I would draw a parallel to the evolution of the Internet. In the early days of computer networking, there were many proprietary networking protocols. The advent of TCP/IP and the creation of an interoperable but layered architecture in which at the highest conceptual layer, lower level details of networking were abstracted has resulted in the thriving interconnected Internet as we know it. Similarly, we need create abstractions of our high level clinical requirements but take into account the complexities and paradoxes required in order to share private confidential medical information safely.

Minimally viable products

I have always liked the concept of minimally viable products (MVP) in which one works to prove a methodology or design by creating a minimal proof-of-concept and running it in the real world

Minimal Viable Product

I have built my own electronic patient record system and think it is essentially an MVP for healthcare information technology, although perhaps it has now better regarded as an actual product given it is in-use in live clinical environments.

In general, clinicians need solutions that solve their problems, and that will vary depending on their role, their speciality and their particular interests.

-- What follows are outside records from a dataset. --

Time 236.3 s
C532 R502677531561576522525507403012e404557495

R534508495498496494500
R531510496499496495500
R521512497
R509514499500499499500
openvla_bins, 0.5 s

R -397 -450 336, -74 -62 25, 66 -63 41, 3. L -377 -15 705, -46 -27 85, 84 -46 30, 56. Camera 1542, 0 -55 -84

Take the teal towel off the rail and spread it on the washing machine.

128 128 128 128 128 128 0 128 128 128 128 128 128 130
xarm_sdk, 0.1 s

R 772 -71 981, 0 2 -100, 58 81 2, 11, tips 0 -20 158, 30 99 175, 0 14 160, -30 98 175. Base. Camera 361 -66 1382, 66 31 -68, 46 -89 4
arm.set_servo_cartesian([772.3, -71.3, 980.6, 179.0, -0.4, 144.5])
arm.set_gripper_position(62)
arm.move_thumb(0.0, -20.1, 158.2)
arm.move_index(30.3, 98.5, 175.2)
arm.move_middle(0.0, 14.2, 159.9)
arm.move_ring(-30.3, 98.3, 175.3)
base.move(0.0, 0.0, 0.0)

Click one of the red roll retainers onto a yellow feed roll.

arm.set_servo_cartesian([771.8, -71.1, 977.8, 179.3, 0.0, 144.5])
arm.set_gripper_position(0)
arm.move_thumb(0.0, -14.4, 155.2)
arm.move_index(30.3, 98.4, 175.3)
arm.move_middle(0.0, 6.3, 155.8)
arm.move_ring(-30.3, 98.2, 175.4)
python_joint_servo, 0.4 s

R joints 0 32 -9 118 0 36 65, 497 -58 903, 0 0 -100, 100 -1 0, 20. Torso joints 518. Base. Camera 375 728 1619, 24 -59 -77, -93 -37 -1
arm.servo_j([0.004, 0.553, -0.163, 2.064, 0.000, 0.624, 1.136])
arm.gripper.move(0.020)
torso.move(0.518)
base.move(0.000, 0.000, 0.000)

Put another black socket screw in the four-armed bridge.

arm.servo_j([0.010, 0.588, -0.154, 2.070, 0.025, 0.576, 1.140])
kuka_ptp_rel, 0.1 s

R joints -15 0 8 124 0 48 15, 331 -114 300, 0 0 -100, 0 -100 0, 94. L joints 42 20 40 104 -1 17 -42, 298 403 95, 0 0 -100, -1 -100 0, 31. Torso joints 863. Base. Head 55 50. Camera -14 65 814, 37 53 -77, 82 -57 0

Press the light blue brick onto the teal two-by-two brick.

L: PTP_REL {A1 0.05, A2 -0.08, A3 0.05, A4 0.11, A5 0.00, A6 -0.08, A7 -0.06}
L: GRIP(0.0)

While clinical practice and research are separate processes, having a single system that supports the collection of clinical and research data in different contexts but as part of the same record has been a powerful and valuable tool.


  • it is an NHS-hosted web-based electronic patient record system already in use for 8 years
  • it now records 3000 clinical encounters every month by a wide variety of multidisciplinary teams, recording structured clinical information and embedding SNOMED-CT into clinical practice.
  • it links to multiple PAS within different hospitals and sends clinical documents into a document repository
  • it allows flexible data collection configured at runtime to support multiple cohorts of patients and the generic and disease-specific outcome measures. As such, it is used widely for multiple sclerosis, Parkinson’s disease, metabolic disease, neuromuscular disease, motor neurone disease. It is about to be used for adult cystic fibrosis services.
  • it uses SNOMED-CT as a lingua franca to allow loose-coupling between components and switch functionality on and off in different clinical circumstances.
  • it provides an Internet-hosted portal for patient reported outcomes and mobile device management
  • it has client iPad applications to collect patient reported outcome measures and obtain patient consent using Apple’s ResearchKit software.
  • it can send alerts if patients lose weight or are admitted to hospital, based on an understanding of defined cohorts for long-term health conditions.
  • it can generate clinical correspondence automatically from data entered during the day-to-day processes of clinical care
  • it acts as a communication hub between different members of the team, with messages linked to the patient record

I’m now working on scaling out this suite of products and the underlying data-driven principles of the architecture more generally. My goal is to create an open, semantically interoperable architecture for healthcare.